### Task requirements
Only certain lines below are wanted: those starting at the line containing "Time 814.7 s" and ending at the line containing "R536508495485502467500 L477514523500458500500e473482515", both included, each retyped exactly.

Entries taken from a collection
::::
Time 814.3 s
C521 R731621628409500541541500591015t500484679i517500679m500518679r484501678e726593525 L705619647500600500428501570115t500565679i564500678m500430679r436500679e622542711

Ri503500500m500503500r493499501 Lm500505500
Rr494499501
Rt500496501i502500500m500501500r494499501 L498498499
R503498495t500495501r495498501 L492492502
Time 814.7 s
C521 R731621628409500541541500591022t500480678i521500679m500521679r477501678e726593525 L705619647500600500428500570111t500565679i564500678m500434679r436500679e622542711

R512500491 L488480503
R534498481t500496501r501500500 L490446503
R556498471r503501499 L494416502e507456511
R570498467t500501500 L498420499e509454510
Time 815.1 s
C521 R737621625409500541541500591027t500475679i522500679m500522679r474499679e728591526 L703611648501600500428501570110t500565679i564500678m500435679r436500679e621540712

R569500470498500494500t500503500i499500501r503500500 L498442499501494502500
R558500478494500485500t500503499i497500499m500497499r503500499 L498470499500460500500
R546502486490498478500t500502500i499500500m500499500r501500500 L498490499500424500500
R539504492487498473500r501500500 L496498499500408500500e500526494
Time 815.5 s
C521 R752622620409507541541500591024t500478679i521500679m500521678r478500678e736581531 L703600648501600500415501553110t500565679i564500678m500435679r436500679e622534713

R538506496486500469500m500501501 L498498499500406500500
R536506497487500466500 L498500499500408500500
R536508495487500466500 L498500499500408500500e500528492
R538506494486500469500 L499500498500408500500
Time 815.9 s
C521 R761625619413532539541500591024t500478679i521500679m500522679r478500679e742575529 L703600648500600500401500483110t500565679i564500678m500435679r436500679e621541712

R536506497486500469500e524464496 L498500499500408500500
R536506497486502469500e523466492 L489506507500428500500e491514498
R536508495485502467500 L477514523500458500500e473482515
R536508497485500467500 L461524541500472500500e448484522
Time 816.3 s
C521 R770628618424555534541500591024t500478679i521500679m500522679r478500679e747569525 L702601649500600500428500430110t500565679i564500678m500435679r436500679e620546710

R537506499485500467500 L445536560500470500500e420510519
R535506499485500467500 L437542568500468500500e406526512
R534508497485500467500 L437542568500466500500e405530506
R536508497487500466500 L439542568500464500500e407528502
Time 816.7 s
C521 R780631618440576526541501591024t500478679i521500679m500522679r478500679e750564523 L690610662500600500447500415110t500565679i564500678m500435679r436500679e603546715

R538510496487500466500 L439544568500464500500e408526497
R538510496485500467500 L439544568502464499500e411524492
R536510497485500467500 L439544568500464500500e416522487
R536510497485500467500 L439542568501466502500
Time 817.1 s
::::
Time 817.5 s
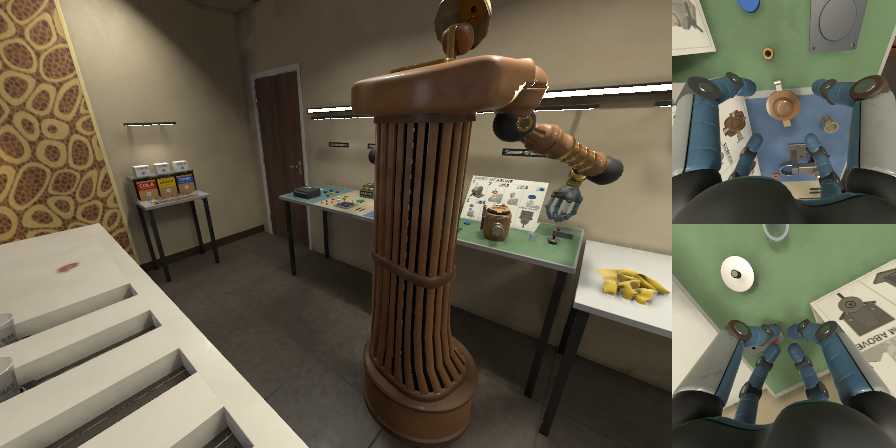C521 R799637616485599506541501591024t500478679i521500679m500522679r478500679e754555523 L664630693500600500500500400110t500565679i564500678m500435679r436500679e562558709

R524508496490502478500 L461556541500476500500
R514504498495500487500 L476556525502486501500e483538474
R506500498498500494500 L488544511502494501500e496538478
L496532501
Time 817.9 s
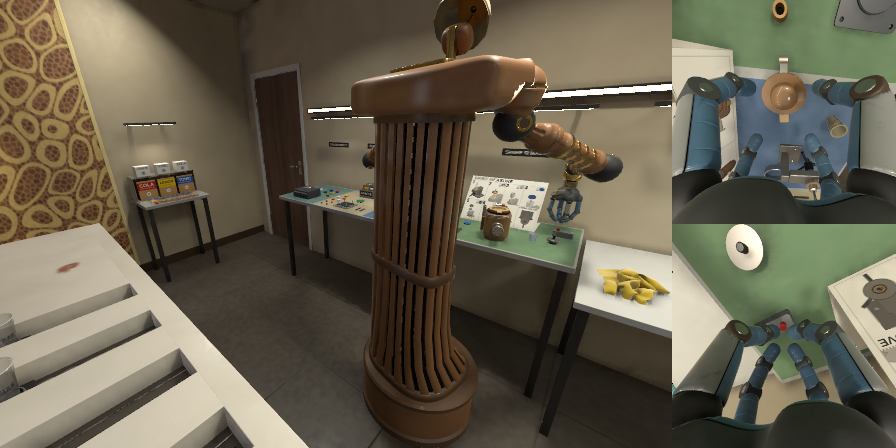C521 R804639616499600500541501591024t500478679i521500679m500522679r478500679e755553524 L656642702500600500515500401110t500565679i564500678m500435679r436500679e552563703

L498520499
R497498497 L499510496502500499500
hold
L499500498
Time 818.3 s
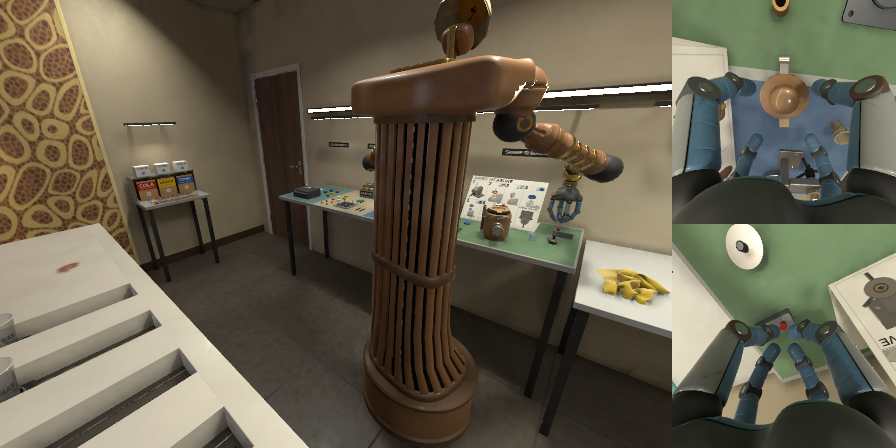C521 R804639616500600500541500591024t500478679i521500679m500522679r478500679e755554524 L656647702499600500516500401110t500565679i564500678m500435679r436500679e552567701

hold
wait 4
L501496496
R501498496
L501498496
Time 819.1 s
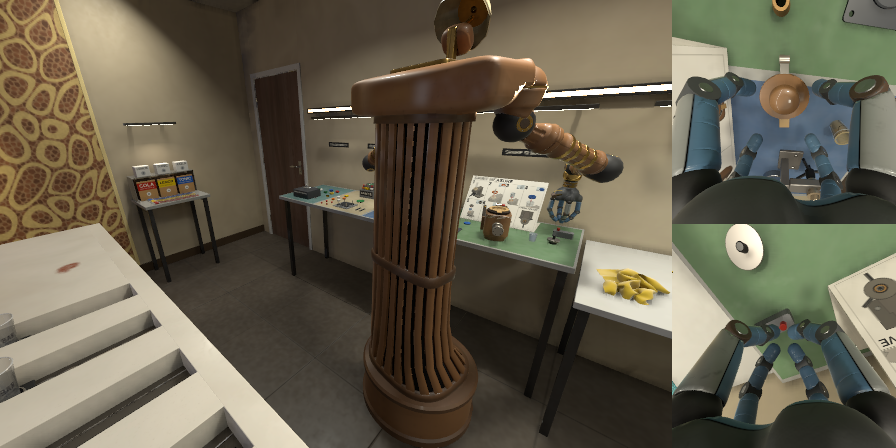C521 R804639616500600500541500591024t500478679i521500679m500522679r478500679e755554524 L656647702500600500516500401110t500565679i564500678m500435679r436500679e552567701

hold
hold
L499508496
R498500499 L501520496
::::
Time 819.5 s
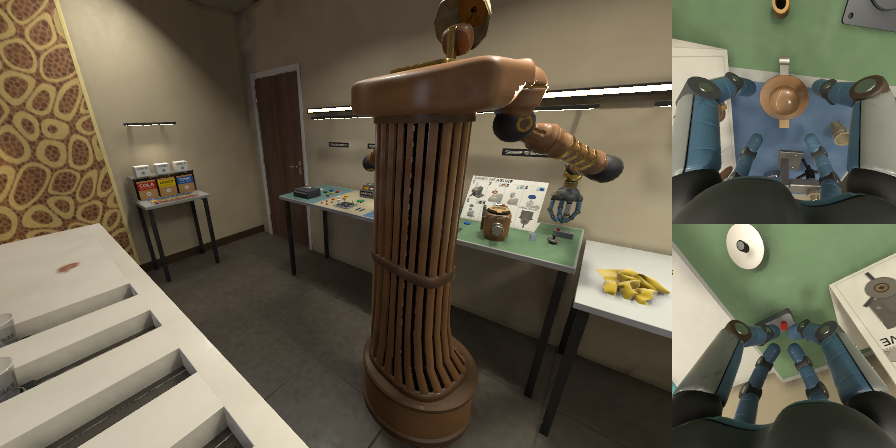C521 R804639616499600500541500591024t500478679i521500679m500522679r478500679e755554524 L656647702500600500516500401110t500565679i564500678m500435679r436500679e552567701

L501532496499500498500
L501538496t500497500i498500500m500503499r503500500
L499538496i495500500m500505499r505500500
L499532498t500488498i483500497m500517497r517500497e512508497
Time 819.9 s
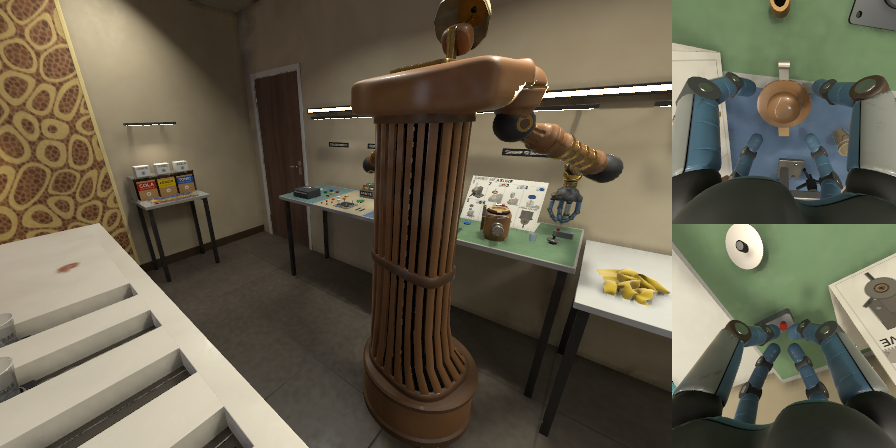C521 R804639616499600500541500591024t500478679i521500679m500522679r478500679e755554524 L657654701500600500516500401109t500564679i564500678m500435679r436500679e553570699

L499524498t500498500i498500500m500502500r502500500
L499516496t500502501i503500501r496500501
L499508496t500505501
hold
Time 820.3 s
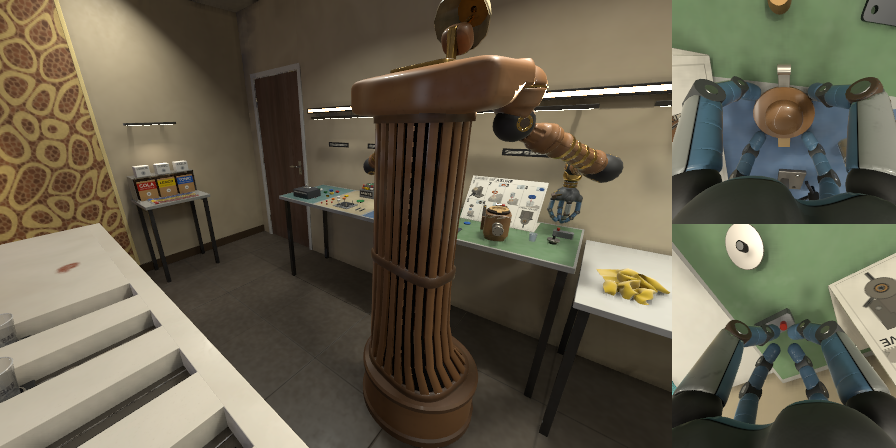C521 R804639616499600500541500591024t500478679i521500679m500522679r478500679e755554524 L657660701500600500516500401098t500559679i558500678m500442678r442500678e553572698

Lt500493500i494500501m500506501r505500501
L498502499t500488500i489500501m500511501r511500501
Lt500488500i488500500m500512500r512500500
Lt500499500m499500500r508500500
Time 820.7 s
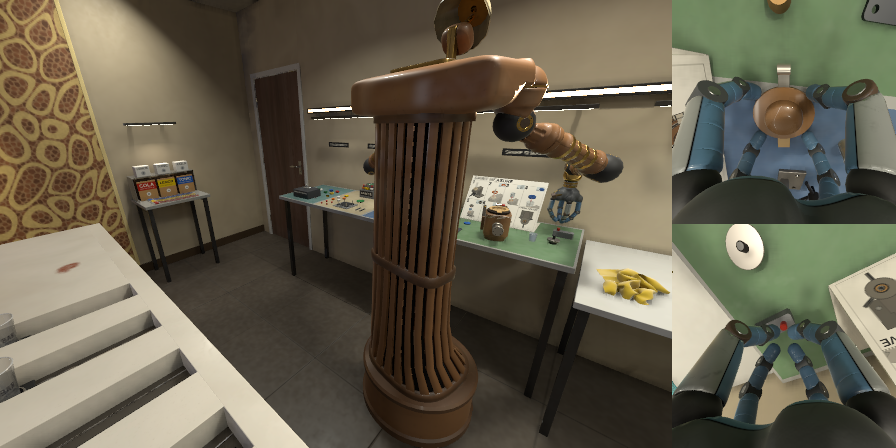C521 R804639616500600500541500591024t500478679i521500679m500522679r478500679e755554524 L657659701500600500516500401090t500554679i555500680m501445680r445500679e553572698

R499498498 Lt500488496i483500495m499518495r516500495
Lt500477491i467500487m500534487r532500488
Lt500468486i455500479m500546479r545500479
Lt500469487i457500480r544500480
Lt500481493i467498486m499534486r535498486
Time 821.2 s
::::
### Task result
Time 814.7 s
C521 R731621628409500541541500591022t500480678i521500679m500521679r477501678e726593525 L705619647500600500428500570111t500565679i564500678m500434679r436500679e622542711

R512500491 L488480503
R534498481t500496501r501500500 L490446503
R556498471r503501499 L494416502e507456511
R570498467t500501500 L498420499e509454510
Time 815.1 s
C521 R737621625409500541541500591027t500475679i522500679m500522679r474499679e728591526 L703611648501600500428501570110t500565679i564500678m500435679r436500679e621540712

R569500470498500494500t500503500i499500501r503500500 L498442499501494502500
R558500478494500485500t500503499i497500499m500497499r503500499 L498470499500460500500
R546502486490498478500t500502500i499500500m500499500r501500500 L498490499500424500500
R539504492487498473500r501500500 L496498499500408500500e500526494
Time 815.5 s
C521 R752622620409507541541500591024t500478679i521500679m500521678r478500678e736581531 L703600648501600500415501553110t500565679i564500678m500435679r436500679e622534713

R538506496486500469500m500501501 L498498499500406500500
R536506497487500466500 L498500499500408500500
R536508495487500466500 L498500499500408500500e500528492
R538506494486500469500 L499500498500408500500
Time 815.9 s
C521 R761625619413532539541500591024t500478679i521500679m500522679r478500679e742575529 L703600648500600500401500483110t500565679i564500678m500435679r436500679e621541712

R536506497486500469500e524464496 L498500499500408500500
R536506497486502469500e523466492 L489506507500428500500e491514498
R536508495485502467500 L477514523500458500500e473482515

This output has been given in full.